Ломтик явно хотел высказаться, но ожидал, пока кто-то еще скажет. Все, однако, молчали.

Севка проговорил раздумчиво:

— Верно, все-таки не зря шумели. В этом шуме Мишка Песков и проявил характер.

— Значит, Севка, нужно обязательно в какую-нибудь пакость влезть, чтобы проявить характер? Так по-твоему? — закричал Ломтик.

Сева ответил односложно:

— По-разному бывает.

— А вот я… — начал вдруг из своего угла Генка и умолк.

— Давай, давай, чего ты? — Ломтик смешливо обратил к нему лунообразное лицо.

— У меня отец тоже давить любит. Сначала все в суворовское меня налаживал. Ну, я отбрыкался. Теперь свой приказ мне объявляет: будешь готовиться к экзаменам в строительный. Почему именно в строительный? А потому, видите, что летом в школьном стройбатальоне я дважды был отмечен как выдающий…

— Выдающийся! — поправил Ломтик.

— А чего было не выдаваться, когда там все слабаки собрались? И если бы у нас не стройбат был, а на картошку послали бы, я бы так же втыкал… Значит, он меня в совхоз определил бы? «Нет, говорю, не хочу в строительный». Смотрю, он уже заводится: «А чего твоей душеньке угодно?» «Да я еще не знаю, говорю». Я же — по правде… А он сразу: «Как это у вас происходит? Чтобы не иметь ни к чему стремления!»

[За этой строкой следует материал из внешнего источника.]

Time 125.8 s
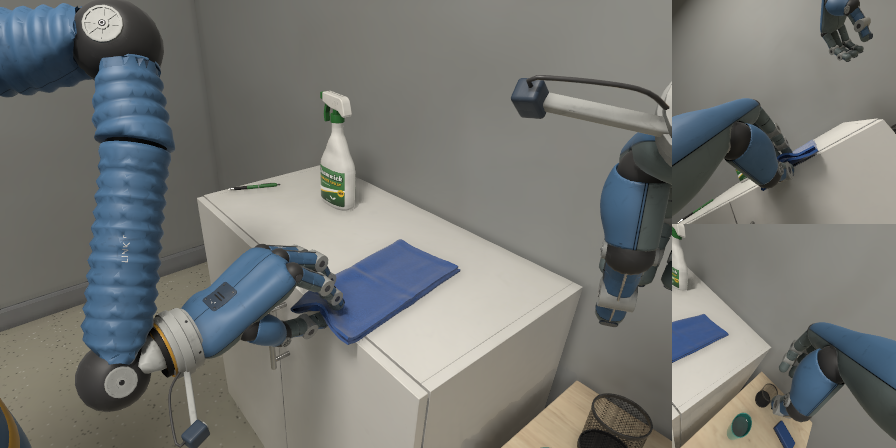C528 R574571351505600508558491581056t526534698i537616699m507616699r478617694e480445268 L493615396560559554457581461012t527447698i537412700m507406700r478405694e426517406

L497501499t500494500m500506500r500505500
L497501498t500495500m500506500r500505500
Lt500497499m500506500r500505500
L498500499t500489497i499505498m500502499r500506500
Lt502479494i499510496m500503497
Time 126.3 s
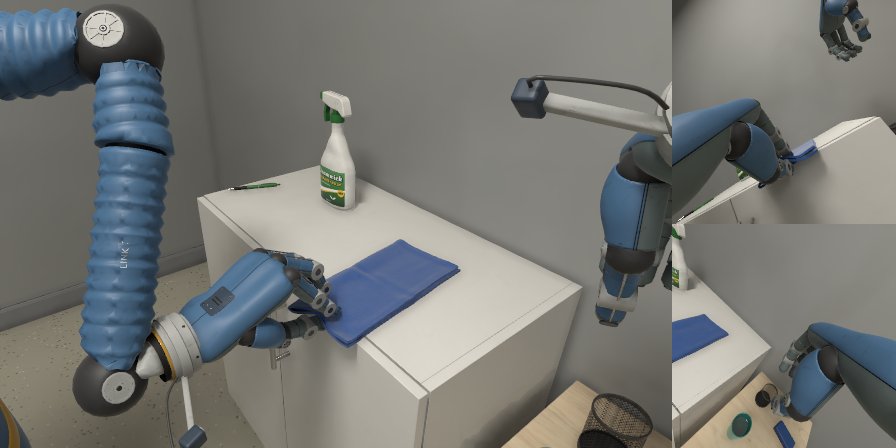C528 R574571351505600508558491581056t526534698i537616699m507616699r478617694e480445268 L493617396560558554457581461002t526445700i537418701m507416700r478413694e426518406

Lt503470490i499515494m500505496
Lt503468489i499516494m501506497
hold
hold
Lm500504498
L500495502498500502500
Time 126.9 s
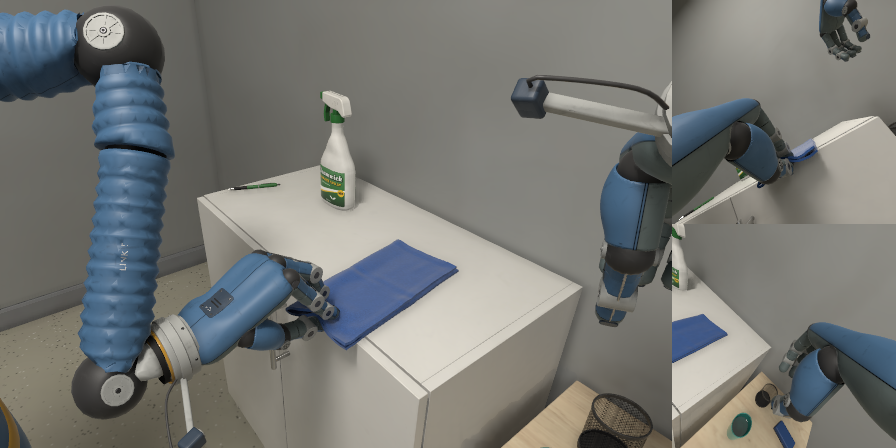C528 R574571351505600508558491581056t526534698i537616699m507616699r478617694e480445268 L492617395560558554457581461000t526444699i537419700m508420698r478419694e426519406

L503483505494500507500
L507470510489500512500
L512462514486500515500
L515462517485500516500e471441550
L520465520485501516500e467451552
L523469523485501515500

— Видите: «у вас» — уже обобщение… — усмехнулся Сева. — А ты что?

— Я молчу…

— Ну ясно: раз нет «стремления» — не придумаешь ведь, — поддакнул Ломтик.

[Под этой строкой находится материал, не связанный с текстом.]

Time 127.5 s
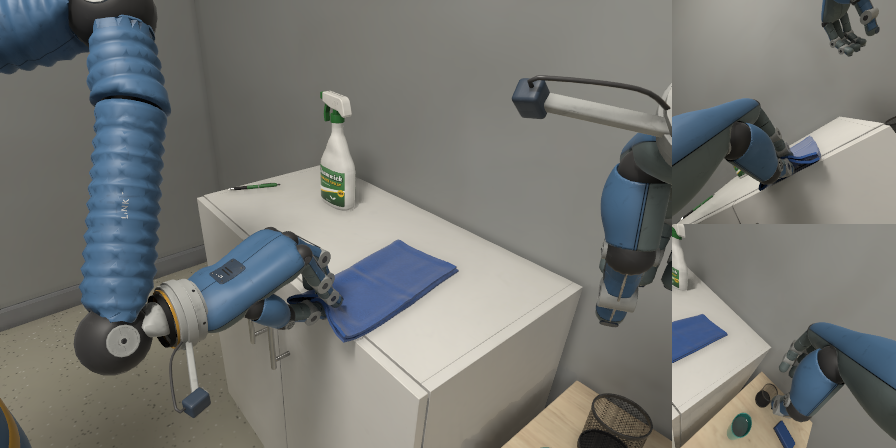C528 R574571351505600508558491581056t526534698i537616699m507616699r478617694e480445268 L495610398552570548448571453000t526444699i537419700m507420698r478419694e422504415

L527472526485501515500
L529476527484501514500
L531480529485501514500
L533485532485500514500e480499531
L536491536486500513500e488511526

— А тебе правда никуда не хочется? — спросил Сева, с интересом оглядывая худущую фигуру Генки с неидущими ему кудрями.

Генка замялся:

— Насчет «стремления» не скажу… но одно дело я люблю. И оно у меня идет. Люблю с ребятами возиться.

— Педагог! Надо же! — громко удивился Ломтик.

— Ну, не знаю, педагог ли… Но вообще, они меня слушают. Мне даже на педсовете благодарность объявили: за первый класс «Б»…

— Так и сказал бы отцу… — посоветовал Сева, — имею, мол, склонность…

— Что ты! Я один раз заикнулся, так он до конца и не дослушал: «Девчачья, говорит, должность. Не отбивай у них хлеб». И всё.

— А ты бы тут и развернулся: мол, очень плохо, когда подрастающее поколение целиком в женских руках… Вот откуда инфантильность и берется!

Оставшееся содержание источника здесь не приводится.